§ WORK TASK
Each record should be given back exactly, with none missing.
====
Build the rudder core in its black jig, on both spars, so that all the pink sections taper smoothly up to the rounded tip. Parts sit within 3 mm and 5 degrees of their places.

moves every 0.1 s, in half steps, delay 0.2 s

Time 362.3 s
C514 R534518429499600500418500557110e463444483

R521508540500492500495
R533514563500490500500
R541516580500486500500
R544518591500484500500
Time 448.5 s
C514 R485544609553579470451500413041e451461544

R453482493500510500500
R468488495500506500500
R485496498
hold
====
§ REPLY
Build the rudder core in its black jig, on both spars, so that all the pink sections taper smoothly up to the rounded tip. Parts sit within 3 mm and 5 degrees of their places.

moves every 0.1 s, in half steps, delay 0.2 s

Time 362.3 s
C514 R534518429499600500418500557110e463444483

R521508540500492500495
R533514563500490500500
R541516580500486500500
R544518591500484500500
Time 448.5 s
C514 R485544609553579470451500413041e451461544

R453482493500510500500
R468488495500506500500
R485496498
hold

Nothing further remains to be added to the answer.